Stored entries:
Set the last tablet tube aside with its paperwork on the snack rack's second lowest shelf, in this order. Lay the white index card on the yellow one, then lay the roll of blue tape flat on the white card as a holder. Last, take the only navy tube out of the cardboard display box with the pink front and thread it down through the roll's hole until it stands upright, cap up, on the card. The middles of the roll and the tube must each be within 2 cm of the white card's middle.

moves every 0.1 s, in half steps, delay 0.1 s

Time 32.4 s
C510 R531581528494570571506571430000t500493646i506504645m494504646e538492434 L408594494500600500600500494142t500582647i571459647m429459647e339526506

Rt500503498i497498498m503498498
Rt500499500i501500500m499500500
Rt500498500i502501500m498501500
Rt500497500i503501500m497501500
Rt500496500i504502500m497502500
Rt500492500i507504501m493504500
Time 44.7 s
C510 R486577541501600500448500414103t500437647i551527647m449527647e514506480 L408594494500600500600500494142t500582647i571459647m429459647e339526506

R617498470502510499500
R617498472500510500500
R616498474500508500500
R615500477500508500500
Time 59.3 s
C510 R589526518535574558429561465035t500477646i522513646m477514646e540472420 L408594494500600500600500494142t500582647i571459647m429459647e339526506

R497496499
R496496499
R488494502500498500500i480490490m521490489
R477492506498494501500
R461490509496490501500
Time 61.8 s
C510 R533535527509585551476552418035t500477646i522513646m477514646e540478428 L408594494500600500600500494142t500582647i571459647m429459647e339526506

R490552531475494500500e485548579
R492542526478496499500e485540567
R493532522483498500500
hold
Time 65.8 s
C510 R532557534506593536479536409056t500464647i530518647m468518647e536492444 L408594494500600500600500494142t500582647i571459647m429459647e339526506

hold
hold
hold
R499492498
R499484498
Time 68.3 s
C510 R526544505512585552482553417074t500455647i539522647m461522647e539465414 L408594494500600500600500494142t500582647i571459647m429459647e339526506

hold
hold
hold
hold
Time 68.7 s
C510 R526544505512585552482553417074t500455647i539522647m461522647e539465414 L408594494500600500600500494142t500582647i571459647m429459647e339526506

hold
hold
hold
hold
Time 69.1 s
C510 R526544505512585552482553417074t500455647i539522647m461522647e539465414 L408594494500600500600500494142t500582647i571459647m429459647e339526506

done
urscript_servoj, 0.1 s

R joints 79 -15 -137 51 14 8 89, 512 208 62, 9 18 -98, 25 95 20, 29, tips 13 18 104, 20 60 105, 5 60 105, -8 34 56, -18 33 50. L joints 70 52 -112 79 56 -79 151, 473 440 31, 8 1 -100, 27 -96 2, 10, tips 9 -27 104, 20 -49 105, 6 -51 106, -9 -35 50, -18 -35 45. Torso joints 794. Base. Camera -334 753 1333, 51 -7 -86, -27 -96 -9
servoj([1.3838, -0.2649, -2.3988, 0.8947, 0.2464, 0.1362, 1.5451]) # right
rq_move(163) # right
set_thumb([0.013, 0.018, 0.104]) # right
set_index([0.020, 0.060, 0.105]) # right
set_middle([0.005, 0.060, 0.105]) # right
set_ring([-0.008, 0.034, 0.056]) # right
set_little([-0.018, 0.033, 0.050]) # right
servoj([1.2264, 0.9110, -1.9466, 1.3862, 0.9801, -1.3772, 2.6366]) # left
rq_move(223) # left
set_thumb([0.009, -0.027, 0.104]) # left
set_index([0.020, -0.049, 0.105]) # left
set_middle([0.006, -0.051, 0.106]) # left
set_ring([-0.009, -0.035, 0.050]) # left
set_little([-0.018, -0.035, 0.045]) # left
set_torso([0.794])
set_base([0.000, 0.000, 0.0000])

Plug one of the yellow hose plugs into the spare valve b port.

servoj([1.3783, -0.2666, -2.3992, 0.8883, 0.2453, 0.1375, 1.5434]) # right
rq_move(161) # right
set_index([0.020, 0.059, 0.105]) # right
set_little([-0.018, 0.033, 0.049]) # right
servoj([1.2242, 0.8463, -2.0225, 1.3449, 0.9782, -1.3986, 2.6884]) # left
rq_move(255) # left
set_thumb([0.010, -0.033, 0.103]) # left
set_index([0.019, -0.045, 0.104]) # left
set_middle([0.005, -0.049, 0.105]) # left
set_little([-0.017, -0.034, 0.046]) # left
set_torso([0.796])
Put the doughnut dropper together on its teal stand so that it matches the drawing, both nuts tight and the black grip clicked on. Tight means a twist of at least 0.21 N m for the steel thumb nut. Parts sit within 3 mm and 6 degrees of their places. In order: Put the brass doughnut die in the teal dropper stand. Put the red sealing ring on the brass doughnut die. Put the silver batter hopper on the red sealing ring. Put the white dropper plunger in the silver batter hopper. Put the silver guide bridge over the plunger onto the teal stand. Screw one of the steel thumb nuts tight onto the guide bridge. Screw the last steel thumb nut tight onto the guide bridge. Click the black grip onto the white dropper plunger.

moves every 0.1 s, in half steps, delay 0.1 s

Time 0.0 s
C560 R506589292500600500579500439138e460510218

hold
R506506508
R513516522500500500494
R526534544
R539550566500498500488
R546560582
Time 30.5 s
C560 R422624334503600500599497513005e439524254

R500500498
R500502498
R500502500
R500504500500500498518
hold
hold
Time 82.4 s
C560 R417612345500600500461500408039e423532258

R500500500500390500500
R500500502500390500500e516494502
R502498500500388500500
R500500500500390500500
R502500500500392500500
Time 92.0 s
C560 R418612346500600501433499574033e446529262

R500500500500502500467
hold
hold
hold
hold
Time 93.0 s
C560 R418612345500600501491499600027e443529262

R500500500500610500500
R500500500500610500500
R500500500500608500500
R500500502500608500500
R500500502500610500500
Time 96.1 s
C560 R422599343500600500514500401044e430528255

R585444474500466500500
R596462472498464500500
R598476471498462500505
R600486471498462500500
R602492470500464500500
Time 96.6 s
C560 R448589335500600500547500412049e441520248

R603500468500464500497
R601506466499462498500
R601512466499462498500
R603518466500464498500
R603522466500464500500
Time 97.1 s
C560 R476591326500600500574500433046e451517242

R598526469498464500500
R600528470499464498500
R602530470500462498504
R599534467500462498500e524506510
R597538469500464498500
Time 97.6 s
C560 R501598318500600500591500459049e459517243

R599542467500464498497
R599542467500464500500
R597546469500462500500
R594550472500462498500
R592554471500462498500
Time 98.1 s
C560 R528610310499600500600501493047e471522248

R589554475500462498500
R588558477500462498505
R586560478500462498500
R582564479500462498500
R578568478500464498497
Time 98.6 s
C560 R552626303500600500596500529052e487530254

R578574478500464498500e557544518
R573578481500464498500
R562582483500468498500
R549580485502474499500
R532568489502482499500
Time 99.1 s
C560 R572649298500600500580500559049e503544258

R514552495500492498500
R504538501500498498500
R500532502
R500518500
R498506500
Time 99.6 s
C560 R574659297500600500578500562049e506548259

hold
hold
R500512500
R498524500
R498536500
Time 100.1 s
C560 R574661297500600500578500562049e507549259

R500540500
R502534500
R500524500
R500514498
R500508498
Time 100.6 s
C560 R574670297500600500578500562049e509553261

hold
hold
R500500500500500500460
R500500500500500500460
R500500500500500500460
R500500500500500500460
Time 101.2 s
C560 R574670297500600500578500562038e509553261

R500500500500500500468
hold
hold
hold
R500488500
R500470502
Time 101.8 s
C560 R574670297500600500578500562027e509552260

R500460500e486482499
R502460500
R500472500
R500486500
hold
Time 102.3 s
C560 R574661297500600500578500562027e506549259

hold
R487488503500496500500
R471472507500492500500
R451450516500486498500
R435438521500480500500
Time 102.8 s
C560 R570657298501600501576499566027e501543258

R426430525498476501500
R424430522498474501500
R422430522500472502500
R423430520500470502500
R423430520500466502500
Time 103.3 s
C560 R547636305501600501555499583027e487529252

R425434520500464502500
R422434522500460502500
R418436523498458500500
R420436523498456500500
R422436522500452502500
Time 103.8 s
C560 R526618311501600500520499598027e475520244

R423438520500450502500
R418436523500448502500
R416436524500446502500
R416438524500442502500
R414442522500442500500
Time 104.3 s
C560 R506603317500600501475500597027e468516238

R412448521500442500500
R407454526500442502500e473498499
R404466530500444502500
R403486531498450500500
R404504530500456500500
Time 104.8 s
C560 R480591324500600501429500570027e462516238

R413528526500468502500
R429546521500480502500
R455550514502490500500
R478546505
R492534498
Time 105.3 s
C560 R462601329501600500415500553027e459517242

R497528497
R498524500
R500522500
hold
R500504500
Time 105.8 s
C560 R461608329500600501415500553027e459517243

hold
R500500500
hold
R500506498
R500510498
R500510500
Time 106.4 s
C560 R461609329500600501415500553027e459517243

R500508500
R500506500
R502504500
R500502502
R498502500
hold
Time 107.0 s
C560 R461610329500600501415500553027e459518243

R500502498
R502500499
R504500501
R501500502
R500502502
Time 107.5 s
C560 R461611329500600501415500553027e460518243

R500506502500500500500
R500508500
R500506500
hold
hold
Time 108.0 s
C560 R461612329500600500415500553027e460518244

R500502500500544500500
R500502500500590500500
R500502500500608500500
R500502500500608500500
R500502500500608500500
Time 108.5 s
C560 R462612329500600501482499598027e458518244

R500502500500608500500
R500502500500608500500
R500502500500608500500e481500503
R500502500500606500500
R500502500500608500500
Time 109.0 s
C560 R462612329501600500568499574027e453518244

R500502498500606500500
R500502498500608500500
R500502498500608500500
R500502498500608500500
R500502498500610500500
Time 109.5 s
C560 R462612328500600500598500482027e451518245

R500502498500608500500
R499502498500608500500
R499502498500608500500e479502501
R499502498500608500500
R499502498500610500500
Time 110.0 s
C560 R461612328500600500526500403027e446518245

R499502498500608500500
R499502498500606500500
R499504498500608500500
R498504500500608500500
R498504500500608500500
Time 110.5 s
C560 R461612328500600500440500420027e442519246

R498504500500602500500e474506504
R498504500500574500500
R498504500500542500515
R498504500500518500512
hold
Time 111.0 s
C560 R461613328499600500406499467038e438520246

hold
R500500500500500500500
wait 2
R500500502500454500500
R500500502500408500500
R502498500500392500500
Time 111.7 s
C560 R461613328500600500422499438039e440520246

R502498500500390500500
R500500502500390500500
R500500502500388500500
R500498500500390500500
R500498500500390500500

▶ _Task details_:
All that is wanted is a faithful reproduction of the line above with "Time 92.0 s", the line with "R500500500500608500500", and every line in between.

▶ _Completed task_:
Time 92.0 s
C560 R418612346500600501433499574033e446529262

R500500500500502500467
hold
hold
hold
hold
Time 93.0 s
C560 R418612345500600501491499600027e443529262

R500500500500610500500
R500500500500610500500
R500500500500608500500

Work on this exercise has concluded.